A 5-Phase Framework for Assessing Stress

How to organize your thoughts when you’re feeling overwhelmed.

THE BASICS

Key points

Unsplash/taiscaptures

Source: Unsplash/taiscaptures

Whether you’re a high achiever in medicine, law, academia, high finance or any other profession, periods of extreme stress are a common experience. They may look and impact each of us differently depending on our unique contexts, circumstances, and personalities. However, the feeling of heightened awareness and tension is one that we can relate to in one form or another.

I learned the hard way, facing my own challenges with stress in medical school, surgical residency, and surgical practice, as an educator in both academic and clinical institutions, and in my personal life. Through years of learning to manage my own stress, I developed what I call the ADMIT framework, which organizes five phases of experience. I use it every day to help patients, and it is relevant for anyone managing stressful times.

1. Adapting to New Ways

Adapting one’s mindset to accept something new is the first phase of experience in the framework. If you can adapt to a new idea or approach, your experience with change will often be relatively smooth. If you are unable to adapt to inevitable change, your experience will be much more turbulent and stressful.

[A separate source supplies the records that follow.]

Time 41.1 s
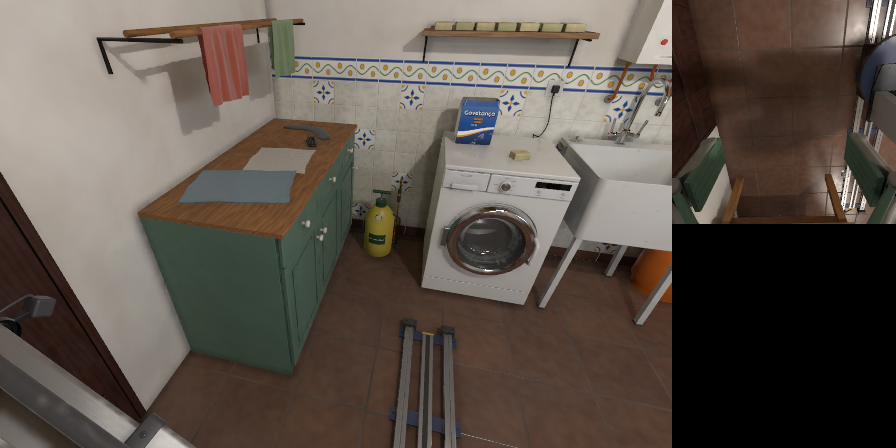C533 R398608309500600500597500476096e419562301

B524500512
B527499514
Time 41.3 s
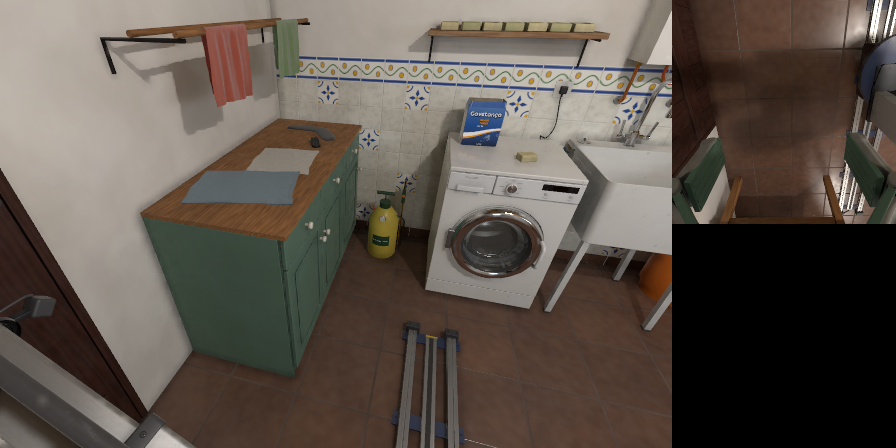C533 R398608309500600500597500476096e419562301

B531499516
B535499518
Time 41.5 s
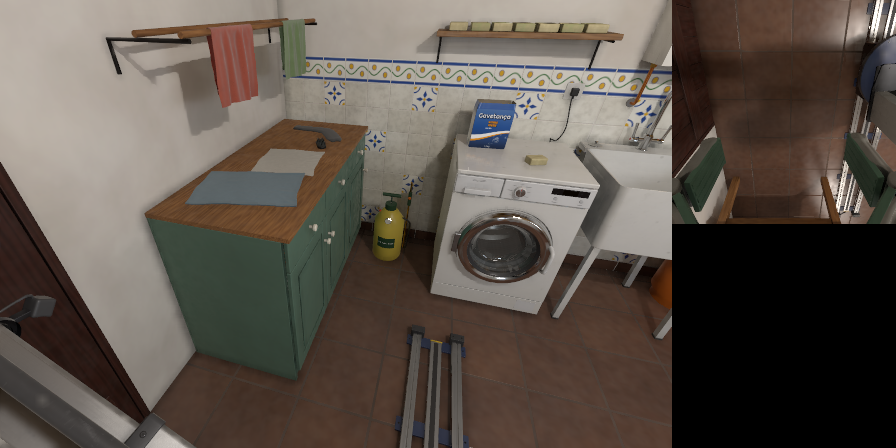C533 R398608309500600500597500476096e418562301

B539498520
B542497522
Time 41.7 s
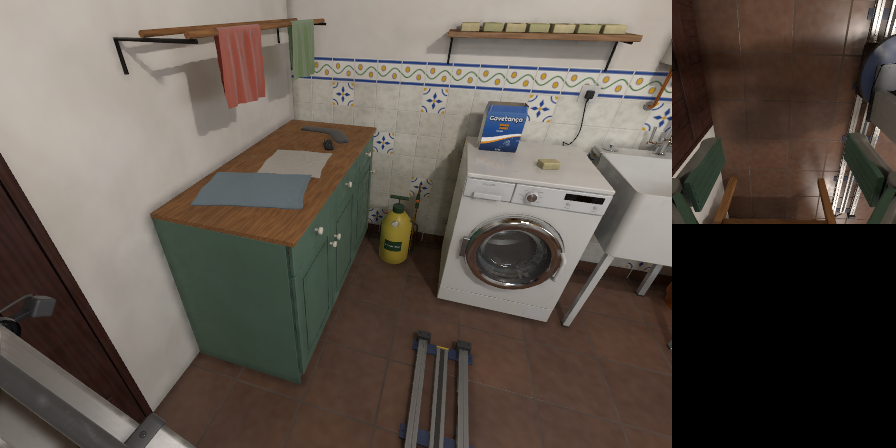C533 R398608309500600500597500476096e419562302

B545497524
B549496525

The need to adapt can come in many forms. Sometimes it relates to the physical environment, like when your office moves to a new location. At times it relates to process, like determining your new flow of operations after implementing electronic medical records. Adapting can occur at an intellectual level, like learning a new concept or skill. It can also be at an emotional level, like dealing with stress associated with managing high-stake scenarios.

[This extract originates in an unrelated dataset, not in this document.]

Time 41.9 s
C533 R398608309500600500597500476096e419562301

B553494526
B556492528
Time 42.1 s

When you are finding it difficult to adapt to a new idea or circumstance, it is often helpful to review the ultimate goal. If you are able to connect with even one meaningful reason to change, you are more likely to adapt successfully.

2. Doing the Work

“Doing the work” pertains to stressors that accompany your daily actions and their associated responsibilities. In addition to the sheer volume of work that needs to be done, we often face multiple sources of stress and uncertainty.

For example, as a surgeon, I know that life in medicine is not easy. Whether you are a medical student, resident, physician, or surgeon in practice, your work is multi-dimensional and comes with significant consequences to the lives of your patients and their families. You deal with a multitude of personalities every day, each with their own emotional needs and wants. Language barriers and limitations make examinations more difficult, particularly when patients feel unwell and are unable to cooperate. Despite your best efforts and the time you spend, there are inevitably those who are unhappy with your care.

Openly sharing those challenges is essential for our well-being, as well as that of our families, colleagues, patients or clients, and institutions. It’s important not to intellectualize or internalize emotions and suffer in silence alone.

3. Measuring Success

In traditional methods of assessment, your capabilities and potential are measured using external benchmarks of performance. Exams, evaluations, and quotas are a few examples of what you become used to along your path to success. External measures are important to help identify strengths and weaknesses from an objective perspective, and to ensure that certain standards and competencies are met.

THE BASICS

However, external measures are not the only gauge of success and are arguably less impactful than the internal measures we set for ourselves. Internal measures of success are inherent to how you see yourself and what you believe you are capable of accomplishing.

High achievers often forget to be honest, humble, authentic, kind, compassionate, and fair with themselves. Take time to be mindful and actively reflect from within. Pay due attention to external measures of success, but remember that they do not determine your worth. Self-regard and confidence are developed and measured from within.

4. Introspection

Introspection is about examining your thoughts, emotions, and behaviors to understand how and why you react to things as you do. Central to this process is mindfulness, the state of being mentally calm and present in the moment. When your mind is calm and present, you can be more aware of any emotions or thoughts you may be experiencing. Then, with active reflection, you have an opportunity to explore your emotional state, its triggers, and in turn how best to manage your emotional responses.

Stress Essential Reads

Challenges and obstacles serve as learning opportunities for inner growth, particularly when you take the time to reflect on them: Where do your emotional responses come from, and how can you manage them more effectively?

Introspection helps develop emotional intelligence and enhances overall emotional and social functioning. This in turn increases your ability to manage stress effectively. As challenging as it may be, it is important to actively schedule time for introspection despite our busy schedules.

5. Transformation

Transformation is a continual process that involves self-awareness. Depending on how you engage within this process, your physical, emotional, cognitive, and behavioral responses can mold you in various ways.

Consider how you have transformed personally and professionally over the years, and what circumstances and events have contributed most to your transformations. How you would like to evolve and make a positive impact, and become an even better version of yourself? You may adapt to new ideas, accomplish unexpected goals, learn new ways of measuring success, and understand yourself more deeply.

A positive outlook, a growth mindset, and introspection are all essential in helping you become stronger and better as you transform.

Accomplish Your Goals

The ADMIT framework can be applied in all contexts, professionally and personally, and helps to organize your thoughts when you’re feeling overwhelmed. It also helps you see a way through that stress so you can effectively accomplish your goals.